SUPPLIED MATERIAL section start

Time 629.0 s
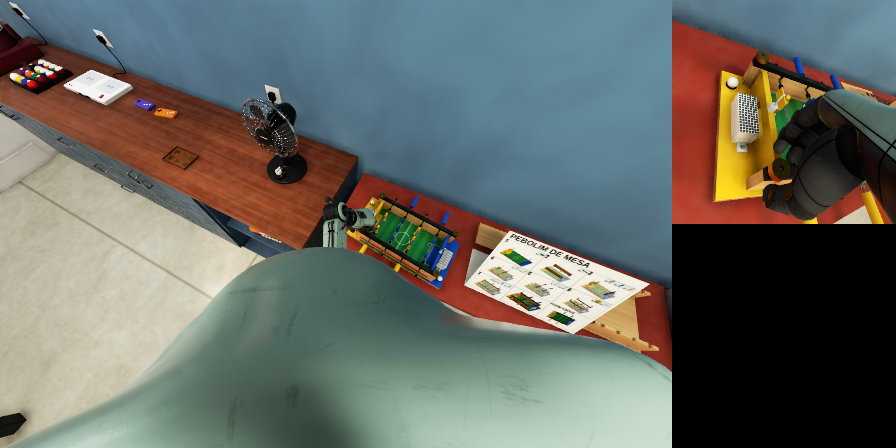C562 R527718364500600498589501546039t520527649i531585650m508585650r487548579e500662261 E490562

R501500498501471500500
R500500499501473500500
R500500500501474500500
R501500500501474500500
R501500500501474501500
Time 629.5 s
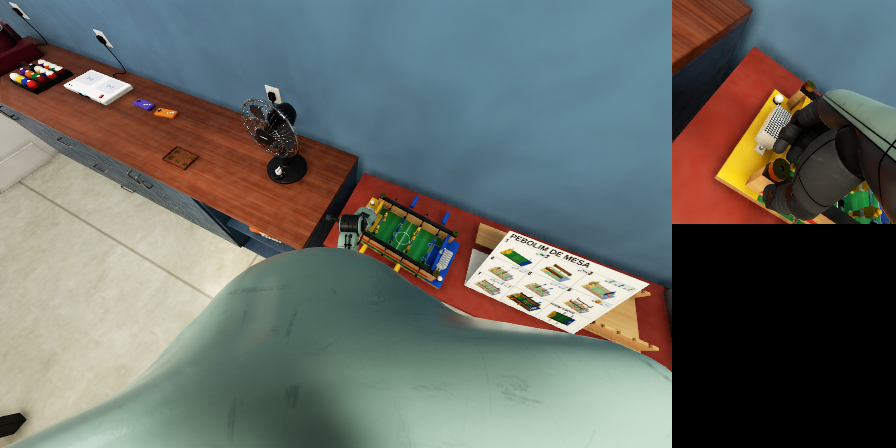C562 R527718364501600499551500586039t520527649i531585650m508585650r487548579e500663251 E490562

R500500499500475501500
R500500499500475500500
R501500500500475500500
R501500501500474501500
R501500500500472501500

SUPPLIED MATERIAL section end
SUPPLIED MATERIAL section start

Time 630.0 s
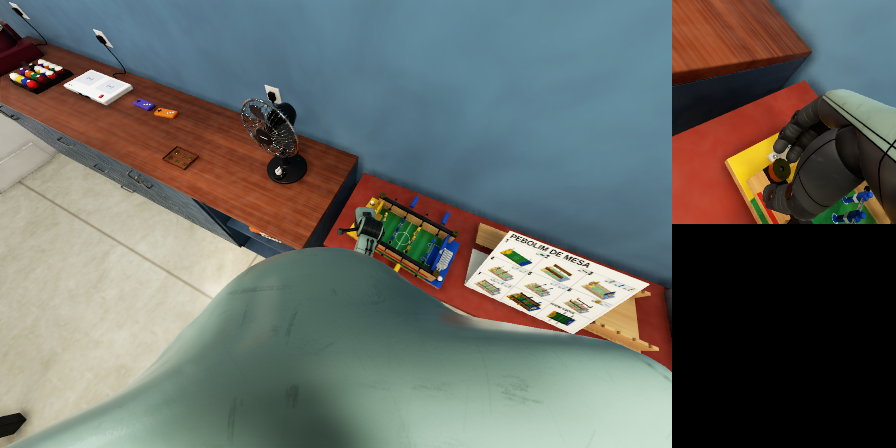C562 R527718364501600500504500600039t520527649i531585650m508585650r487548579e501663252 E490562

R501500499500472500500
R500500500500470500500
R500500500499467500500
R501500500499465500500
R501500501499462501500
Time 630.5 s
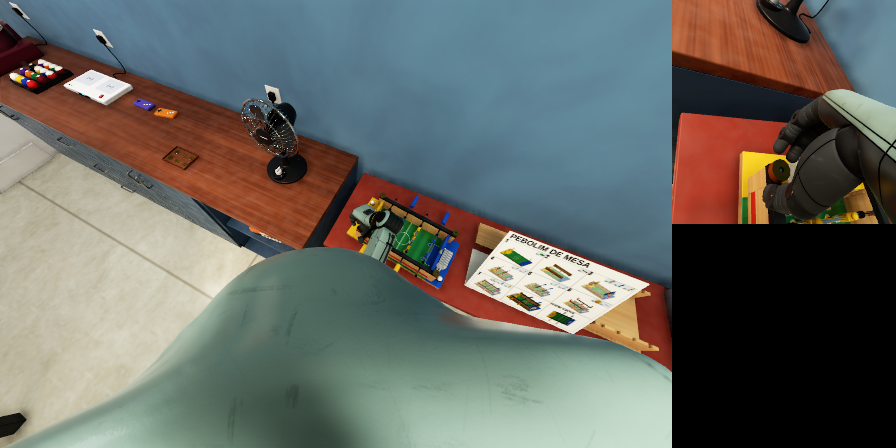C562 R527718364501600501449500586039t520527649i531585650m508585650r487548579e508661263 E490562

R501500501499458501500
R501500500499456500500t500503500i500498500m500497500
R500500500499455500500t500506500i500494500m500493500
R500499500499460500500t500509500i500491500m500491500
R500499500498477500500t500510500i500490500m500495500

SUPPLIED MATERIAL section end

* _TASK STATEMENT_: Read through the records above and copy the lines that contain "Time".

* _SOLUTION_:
Time 629.0 s
Time 629.5 s
Time 630.0 s
Time 630.5 s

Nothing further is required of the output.